While Hoyle says he has an open door policy for those who wish to discuss bullying and harassment on the Parliamentary Estate, and is always happy to talk about how to improve the culture, he is also emphatic about the fully independent nature of the Independent Grievance and Complaints Scheme (ICGS), set up in July 2018.
“The IGCS is not under my control, it has nothing to do with me. And that's how it should be. It's got to be independent. It's got to be about complaints coming forward. I don't want to be seeing it, I don't want to be hearing it. I want people who have not got knowledge or understanding of the individuals concerned, it is complete independence.

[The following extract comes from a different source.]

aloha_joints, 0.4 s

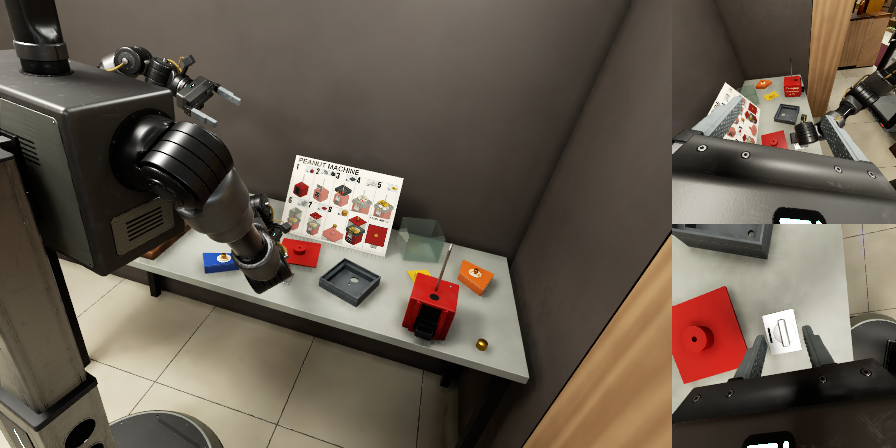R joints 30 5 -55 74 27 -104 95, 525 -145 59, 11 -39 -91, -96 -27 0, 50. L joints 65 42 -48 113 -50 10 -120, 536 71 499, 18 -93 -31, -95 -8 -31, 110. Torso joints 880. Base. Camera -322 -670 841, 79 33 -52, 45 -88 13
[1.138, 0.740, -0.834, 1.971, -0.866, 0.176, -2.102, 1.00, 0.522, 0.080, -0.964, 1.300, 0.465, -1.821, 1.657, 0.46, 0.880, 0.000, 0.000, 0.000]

“My concern is that staff in offices, whether it is the House or Members, felt that they had nowhere to turn. And hopefully I would like to believe they have somewhere to turn and that they will have confidence in the system we've set up.
“What I will say is that I believe the system we've set up, it's not the end. It needs to be reformed, reworked, relooked at all the time to make sure we're getting it right and working well with people who work here.”
Hoyle has also changed the makeup of the House of Commons Commission to include representatives of staff and trade unions, and make their voices heard. The Commission’s agendas and minutes are now published to improve accountability, and in the summer, the final recommendation of Dame Laura Cox’s report was implemented. Hoyle would encourage people to undertake the “Valuing Everyone” training, and share any feedback they may have to improve it.
In his own office, he has removed a lot of the formality and “rigmarole” – including the single file procession and announcement of deputy speakers, clerks and staff into the study of the Speaker that used to happen before their daily morning meeting.
“Do we need that? Who sees it? Nobody. So things like that have to change,” Hoyle explains. “I can pull my own chair, I don't need somebody to come and do it. When I walk in a room with the people I work with every day, they were jumping up. That's a bit embarrassing personally for me. Great, they have respect for the office, they have respect for me, and I appreciate it. But nobody else is seeing it. And we work as a team.”
As part of his wellbeing focus, Hoyle has introduced a GP service for everyone on the estate – and he would like to see what other medical support, such as diabetes testing, could be introduced. “That's a breakthrough. And that will continue to grow.” He’s also still very keen for daily rapid Covid testing for MPs and staff to be introduced – but only after NHS workers have the same.
Throughout the pandemic, Hoyle has continued his work on improving security – his first meeting of the day had been on the part-pedestrianisation of Parliament Square, which he believes would help combat the terror threat to the Estate.
As with much else of his work, he knows it won’t be done overnight – and that Covid will keep throwing up challenges.
Sir Lindsay Hoyle is the MP for Chorley and speaker of the House of Commons.